Before I begin, allow me to preface by stating how heinous I think the treatment of non-caucasian races has been throughout history, in particular blacks. I am not of colour, but I am a historian, so I have at least some small understanding of the horrific nature of human past.
So please understand I am not taking issue with your post or sentiment, just woth one statement within:
QUOTE
I think the question is, why would the black community accept any white American from that pastime. No one (not all) seemed to care we were treated less than equal.
Its funny, we talk all time about how terrorists want to take our freedoms away and Americans have a history of doing exactly the same thing.
This one puzzled me. Why would the black community 'hate' people from a different era and a different time like that? While in NO WAY trying to justify slavery, these people were a product of their time, recall that slavery was only removed in the UK in 1772, 50 years before it was common practice all over the world. That does not justify it by ANY stretch, but it does place it in real context.
As an example, until the first world war, women were second class citizens, unable to vote or have certain legal rights. Again, wrong and absurd in hindsight, but does that mean women are justified in not accepting any historical figures prior to suffrage, in particular if these figures had nothing to do with the continued opression?
Mankind, one must be ashamed to say, has always measured itself by compairason.
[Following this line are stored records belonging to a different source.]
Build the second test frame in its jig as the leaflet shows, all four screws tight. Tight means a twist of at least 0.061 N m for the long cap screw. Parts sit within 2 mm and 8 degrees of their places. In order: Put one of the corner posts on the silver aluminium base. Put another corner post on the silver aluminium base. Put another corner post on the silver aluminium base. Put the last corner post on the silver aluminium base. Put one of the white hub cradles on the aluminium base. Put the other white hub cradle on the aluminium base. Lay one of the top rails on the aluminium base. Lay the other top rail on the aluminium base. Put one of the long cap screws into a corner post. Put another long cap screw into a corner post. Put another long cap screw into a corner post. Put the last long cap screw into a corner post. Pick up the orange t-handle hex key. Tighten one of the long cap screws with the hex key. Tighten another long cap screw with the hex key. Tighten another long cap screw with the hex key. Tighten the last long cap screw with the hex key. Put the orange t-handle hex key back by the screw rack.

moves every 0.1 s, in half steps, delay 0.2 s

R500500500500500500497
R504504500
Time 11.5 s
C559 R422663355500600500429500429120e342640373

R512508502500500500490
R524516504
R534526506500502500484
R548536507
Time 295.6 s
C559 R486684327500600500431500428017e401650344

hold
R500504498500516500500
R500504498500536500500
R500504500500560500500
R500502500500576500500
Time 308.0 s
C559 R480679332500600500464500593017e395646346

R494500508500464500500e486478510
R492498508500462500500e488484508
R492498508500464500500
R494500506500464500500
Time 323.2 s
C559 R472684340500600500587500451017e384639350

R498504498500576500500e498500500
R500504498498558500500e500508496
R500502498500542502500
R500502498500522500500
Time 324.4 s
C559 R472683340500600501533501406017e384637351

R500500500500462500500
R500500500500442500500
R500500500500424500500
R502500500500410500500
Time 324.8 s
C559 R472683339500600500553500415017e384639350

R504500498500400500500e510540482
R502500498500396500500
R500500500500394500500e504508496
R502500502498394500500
There have been slaves since the dawn of time; under The mesopotamian civilisations, Egypt, Greece Rome, through the dark ages in Europe, and so on.
Unless your country is less than 200 years old, every nation on the planet has a history of slavery in one form or another. Again, not a justification, but a reality. I think everyone here would say we are a FAR, FAR better world now that the institutuion is gone from the first world, but the fact that it once existed should not lead us to dismiss or discredit figures who lived at a less civilised time.